“Isola, have you forgiven me?” he asked at last.

“With all my heart. Oh, Martin, I could never be angry with you—never. You have been so good to me. How could I be angry?”

“But you have the right to be angry. I ought not to have doubted. I ought to have believed your word against all the world; but that man raised a doubting devil in me. I was mad with fears and suspicions, wild and unreasonable—as I suppose jealousy generally is. I had never been jealous before. Great God! what a fearful passion it is when a man gives himself up to it. I frightened you by my vehemence, and then your scared looks frightened me. I mistook fear for guilt. Isola, my beloved, let me hear the truth from your own lips—the assurance—the certainty,” he cried with impassioned fervour, getting up and going over to her, looking down into the pale, upturned face with those dark, earnest eyes which always seemed to search the mysteries of her heart. “Let there be no shadow of uncertainty or distrust between us. I have heard from your sister that you were with her when you said you were. That is much. It settles for that vile cad’s insinuated slander; but it is not enough. Let the assurance come to me from your lips—from yours alone.

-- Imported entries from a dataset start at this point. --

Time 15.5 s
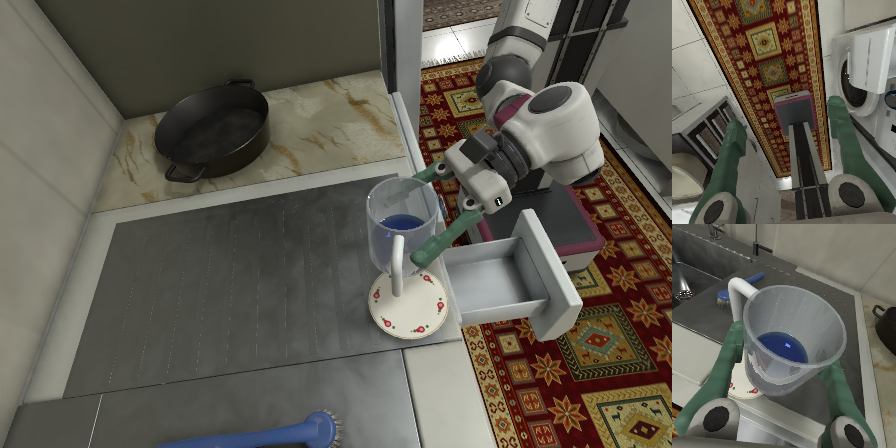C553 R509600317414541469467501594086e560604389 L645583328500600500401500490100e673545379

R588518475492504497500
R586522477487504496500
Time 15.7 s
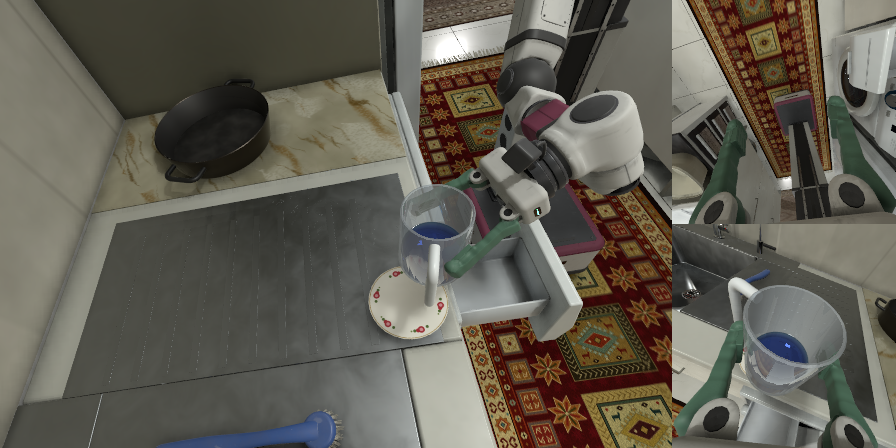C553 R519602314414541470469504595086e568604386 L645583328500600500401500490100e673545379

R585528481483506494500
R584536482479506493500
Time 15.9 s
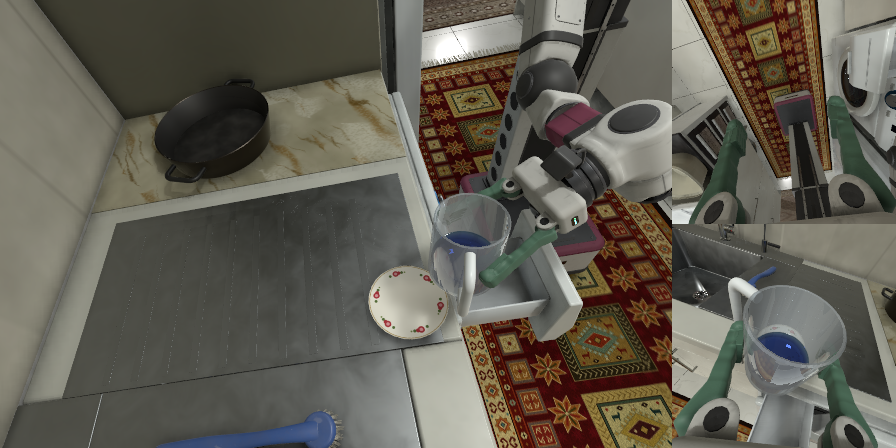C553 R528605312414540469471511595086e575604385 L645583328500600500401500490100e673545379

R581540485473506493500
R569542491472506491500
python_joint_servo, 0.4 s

Tell me—by the God who will judge us both some day—Are you my own true wife?”

“I am, Martin—I am your own true wife,” she answered, with an earnestness that thrilled him. “I have not a thought that is not of you. I love you with all my heart and mind. Is not that enough?”

“And you have never wronged me? You have been true and pure always? I call upon God to hear your words, Isola. Is that true?”

“Yes, yes; it is true.”

“God bless you, darling! I will never speak of doubt again. You are my own sweet wife, and shall be honoured and trusted to the end of my days. Thank God, the cloud is past, and we can be happy again!”

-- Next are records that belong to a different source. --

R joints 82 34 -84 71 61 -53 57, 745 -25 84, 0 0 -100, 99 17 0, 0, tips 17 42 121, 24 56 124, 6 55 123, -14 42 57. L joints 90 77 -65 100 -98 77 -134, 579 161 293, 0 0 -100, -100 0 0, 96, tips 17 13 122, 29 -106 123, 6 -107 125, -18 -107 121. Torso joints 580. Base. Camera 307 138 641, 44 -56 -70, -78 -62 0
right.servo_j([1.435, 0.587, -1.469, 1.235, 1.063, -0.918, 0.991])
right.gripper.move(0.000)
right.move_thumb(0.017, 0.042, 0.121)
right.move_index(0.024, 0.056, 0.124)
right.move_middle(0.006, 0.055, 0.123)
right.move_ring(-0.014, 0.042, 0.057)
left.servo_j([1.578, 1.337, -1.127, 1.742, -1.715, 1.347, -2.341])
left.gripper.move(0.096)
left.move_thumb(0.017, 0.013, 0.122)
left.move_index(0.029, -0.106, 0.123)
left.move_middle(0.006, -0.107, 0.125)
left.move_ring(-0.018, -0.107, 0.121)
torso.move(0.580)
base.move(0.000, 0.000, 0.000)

She rose from her low seat by the fire, and put her arms round his neck, and hid her face upon his breast, sobbing hysterically.

“My own dear girl, I have been cruel to you—brutal and unkind; but you would forgive me if you knew what I have suffered since noon yesterday; and, indeed, my suffering began before then. That man’s harping on Lostwithiel’s name in all his talk with you—his air of meaning more than he said—and your embarrassment, awakened suspicions that had to be set at rest somehow. Remember the disadvantages under which I labour—the difference in our ages; my unattractiveness as compared with younger men. These things predisposed me to doubt your love. I have not had a moment’s peace since the night of that odious dinner-party. Yes; I have felt a new sensation. I know what jealousy means. But it is past. Praise be to God, it is past. I have come out of the cloud again. Oh, my love, had it been otherwise! Had we been doomed to part!”

“What would you have done, Martin?” she asked, in a low voice, with her face still hidden against his breast, his arms still round her.